I think in a perfect world, we equate togetherness with peace. But if your world is anything like mine, reality is often chaos. There are tears and fears and giggles and grumbling. It’s a hodgepodge of emotions. But through it all, we choose to be together and that has strengthened us.

We visited House Church (think midweek Bible Study for families) and we ended up at a house without children. The leader offered a TV to my kids, but I asked if we might stay together, study together. My children sat still as church mice on the leather couch in a stranger’s house, quietly listening and I could only think how bored they must be. But as soon as our van door closed, they all talked at once how much they enjoyed the Bible Study and declared being together was the best part and could we please do that again? I smiled wide in the dark car on the way home because I couldn’t agree more.

The world will pull our families apart if we let it. It will divide and separate us and interrupt dinner and encourage us to live for yourselves and forget others. It will tell you to buy into the American Dream for your family and move out of that starter home and build your own little Kingdom of worldly possessions.
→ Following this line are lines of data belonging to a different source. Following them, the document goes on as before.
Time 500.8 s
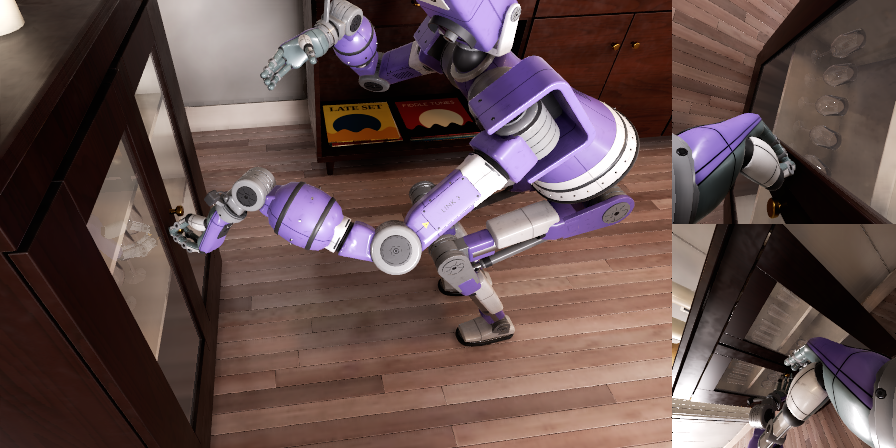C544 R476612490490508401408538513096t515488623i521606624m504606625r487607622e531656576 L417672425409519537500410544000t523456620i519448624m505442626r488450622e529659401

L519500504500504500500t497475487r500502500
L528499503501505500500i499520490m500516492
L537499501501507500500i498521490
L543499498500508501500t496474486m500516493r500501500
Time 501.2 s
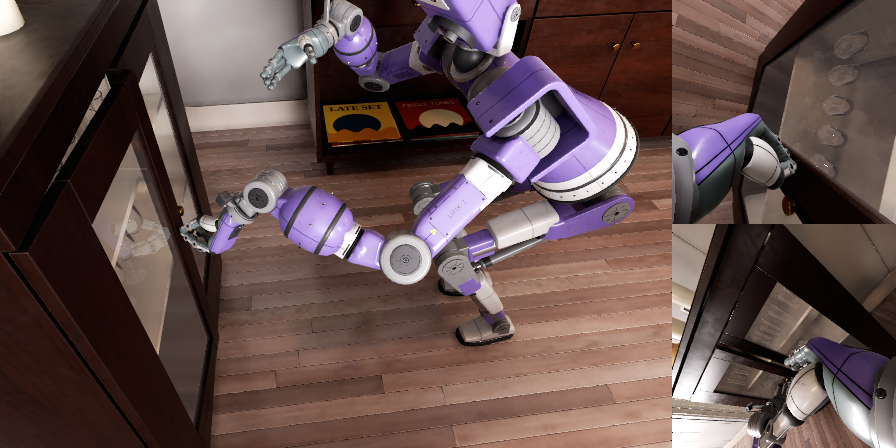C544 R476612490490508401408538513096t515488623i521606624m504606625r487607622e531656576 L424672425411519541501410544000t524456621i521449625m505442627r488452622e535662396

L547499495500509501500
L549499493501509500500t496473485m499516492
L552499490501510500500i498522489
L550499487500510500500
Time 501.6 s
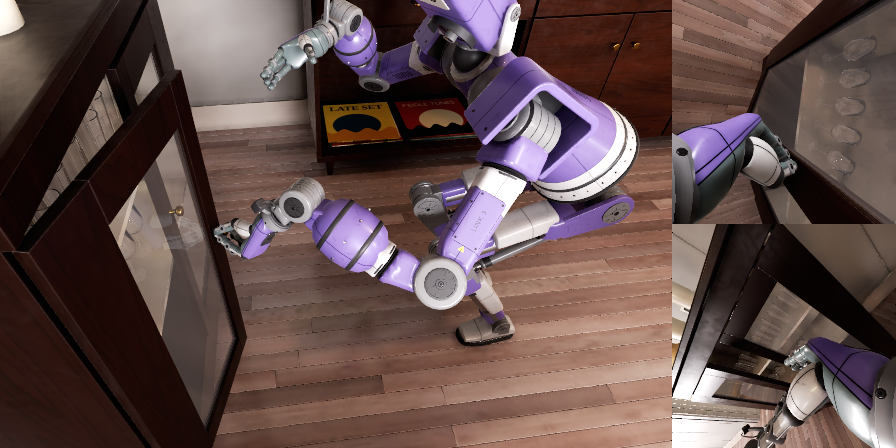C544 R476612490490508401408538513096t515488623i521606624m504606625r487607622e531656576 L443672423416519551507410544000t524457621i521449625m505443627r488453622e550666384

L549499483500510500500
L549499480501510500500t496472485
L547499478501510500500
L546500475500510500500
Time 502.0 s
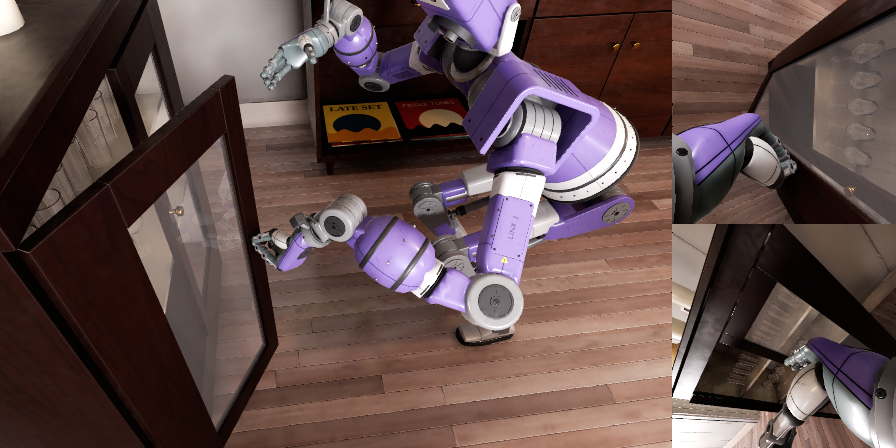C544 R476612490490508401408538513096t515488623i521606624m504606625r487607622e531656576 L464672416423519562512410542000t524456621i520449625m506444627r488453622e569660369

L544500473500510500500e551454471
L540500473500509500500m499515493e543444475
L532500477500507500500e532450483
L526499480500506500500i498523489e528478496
But our culture won’t tell your family breaking bread and breaking your life and giving it away is the way to really keep it together.

If you want to change your family, the world, do it side-by-side. It doesn’t have to cost a dime or even that much time. It’s about getting back to the basics and getting back together.

Go to church together. Ride bikes together. Play games together. Clean the kitchen together. Look for opportunities to bond as a family in your every day life and a new year is the perfect time to start.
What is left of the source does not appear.